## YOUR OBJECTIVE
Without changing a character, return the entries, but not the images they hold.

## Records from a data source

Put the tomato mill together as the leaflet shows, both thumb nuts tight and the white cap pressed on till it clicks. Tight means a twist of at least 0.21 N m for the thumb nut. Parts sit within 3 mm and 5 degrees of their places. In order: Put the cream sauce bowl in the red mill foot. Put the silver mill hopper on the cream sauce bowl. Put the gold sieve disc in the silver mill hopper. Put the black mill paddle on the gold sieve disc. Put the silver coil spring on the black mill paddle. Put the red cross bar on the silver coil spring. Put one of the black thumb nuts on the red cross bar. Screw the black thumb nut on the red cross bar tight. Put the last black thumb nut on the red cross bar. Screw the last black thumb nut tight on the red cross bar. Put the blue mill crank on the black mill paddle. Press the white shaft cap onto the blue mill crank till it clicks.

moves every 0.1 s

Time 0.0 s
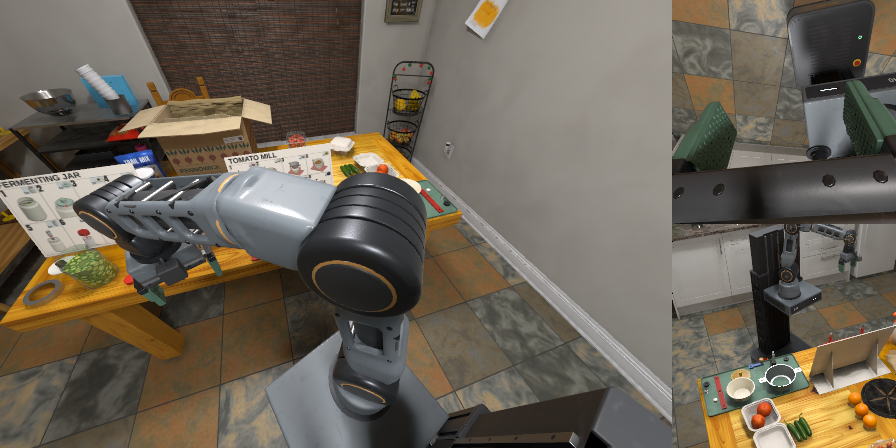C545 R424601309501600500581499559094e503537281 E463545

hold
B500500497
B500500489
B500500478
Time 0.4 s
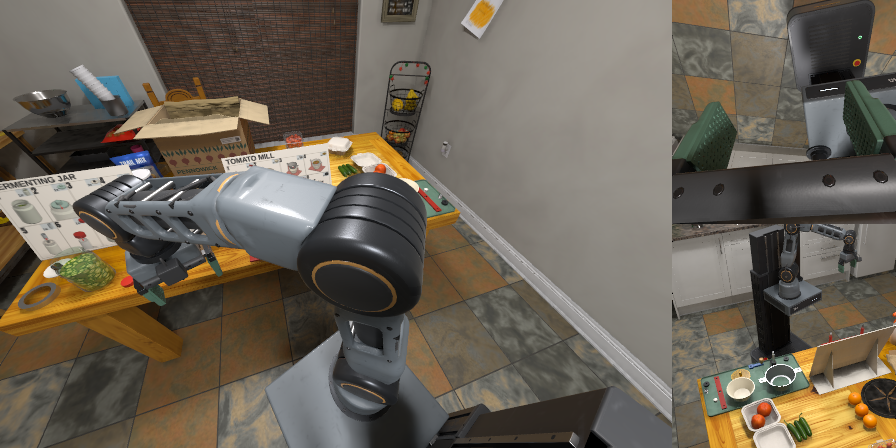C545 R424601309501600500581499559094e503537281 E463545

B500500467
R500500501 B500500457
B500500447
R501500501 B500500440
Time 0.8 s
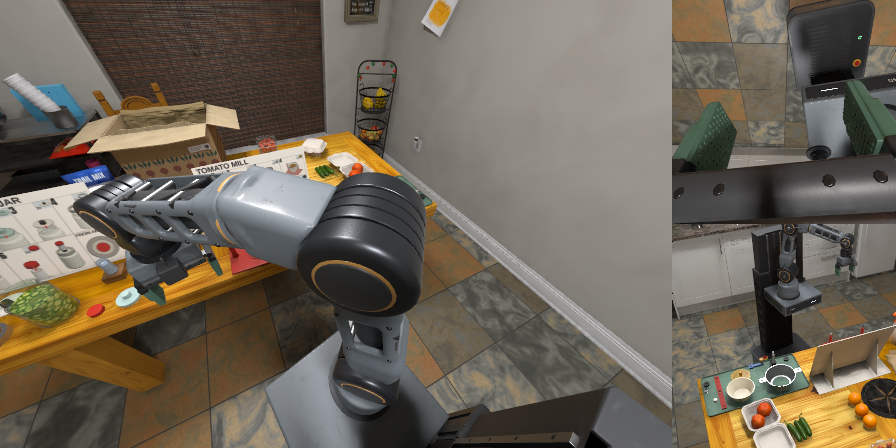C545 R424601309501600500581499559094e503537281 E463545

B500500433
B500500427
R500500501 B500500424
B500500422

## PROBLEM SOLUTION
Put the tomato mill together as the leaflet shows, both thumb nuts tight and the white cap pressed on till it clicks. Tight means a twist of at least 0.21 N m for the thumb nut. Parts sit within 3 mm and 5 degrees of their places. In order: Put the cream sauce bowl in the red mill foot. Put the silver mill hopper on the cream sauce bowl. Put the gold sieve disc in the silver mill hopper. Put the black mill paddle on the gold sieve disc. Put the silver coil spring on the black mill paddle. Put the red cross bar on the silver coil spring. Put one of the black thumb nuts on the red cross bar. Screw the black thumb nut on the red cross bar tight. Put the last black thumb nut on the red cross bar. Screw the last black thumb nut tight on the red cross bar. Put the blue mill crank on the black mill paddle. Press the white shaft cap onto the blue mill crank till it clicks.

moves every 0.1 s

Time 0.0 s
C545 R424601309501600500581499559094e503537281 E463545

hold
B500500497
B500500489
B500500478
Time 0.4 s
C545 R424601309501600500581499559094e503537281 E463545

B500500467
R500500501 B500500457
B500500447
R501500501 B500500440
Time 0.8 s
C545 R424601309501600500581499559094e503537281 E463545

B500500433
B500500427
R500500501 B500500424
B500500422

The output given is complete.